Seeking Wisdom & Insight
We are seeking the experience and knowledge of others. There are many people around the world who have understanding and visions in this realm – this dimension in which we seek to help others through love and solution and service. Whether called New Thought, Contemplative Spirituality, Twelve Step Recovery, or a religion (of any kind), it makes no difference.

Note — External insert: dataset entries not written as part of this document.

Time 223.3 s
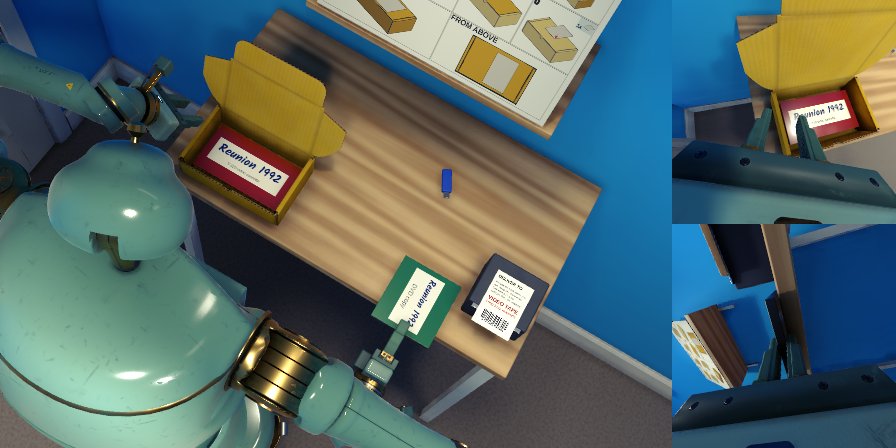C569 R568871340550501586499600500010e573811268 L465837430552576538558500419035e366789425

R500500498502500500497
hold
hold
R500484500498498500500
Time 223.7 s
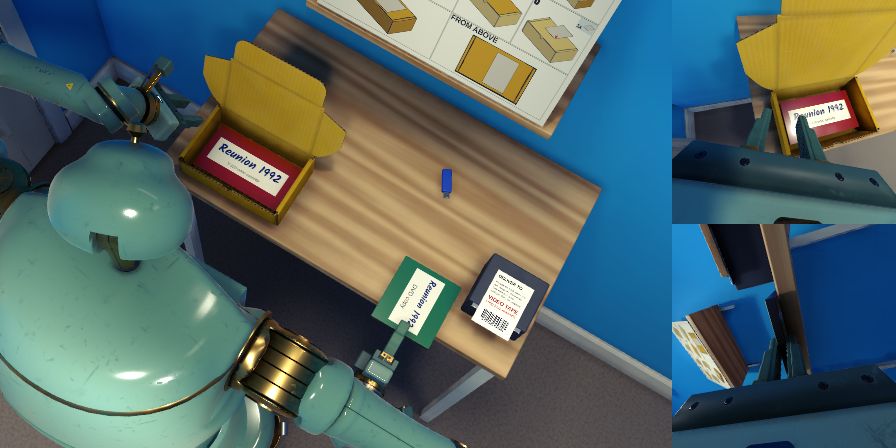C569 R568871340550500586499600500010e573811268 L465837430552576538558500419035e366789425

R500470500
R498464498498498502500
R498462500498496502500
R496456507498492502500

Let us hear from you. Thank you!
I will also be contacting some of my mentors, beginning with: Jerry Moe, Marc Galanter, Edward Khantzian, Mark Schenker, and R. M. Trowbridge Jr.!
Jerry Moe
National Director of Children’s Programs at the Betty Ford Center, Jerry Moe is internationally known as an author, lecturer and trainer on issues for young children from addicted families. He has been developing programs and facilitating groups for children from addicted families since 1978 when he founded The Children’s Place Program in Redwood City, California. He has authored books including: Understanding Addiction and Recovery Through a Child’s Eyes, Kids’ Power: Healing Games for Children of Alcoholics; Conducting Support Groups for Elementary Children; Discovery… Finding the Buried Treasure; Kids’ Power Too: Words to Grow By; and The Children’s Place… At the Heart of Recovery. He is an advisory board member of the National Association for Children of Alcoholics (NaCoA).
Marc Galanter, MD
Galanter is a Professor of Psychiatry and Director of the Division of Alcoholism and Drug Abuse. He wrote:
AA’s success rests on its ability to establish and maintain abstinence. This basic and essential accomplishment has tended to detract from the fact that AA is successful in good part because it is a sophisticated psychosocial form of treatment that addresses human psychological vulnerabilities that alcoholics and others share related to problems of self-regulation. The “character defects” that AA addresses are related to attitudes about self and others that are embodied in character traits and styles that make interdependence, experience, and expression of feelings and self-care problematical and difficult. AA confronts these “defects” by effectively advocating surrender, acceptance of a Higher Power, and challenging human self-centeredness. In its insistence on openness, support, sharing of experiences, and mutual concerns, AA imaginatively employs group psychology to address vulnerabilities in self-governance and problems in regulating feelings and self-care.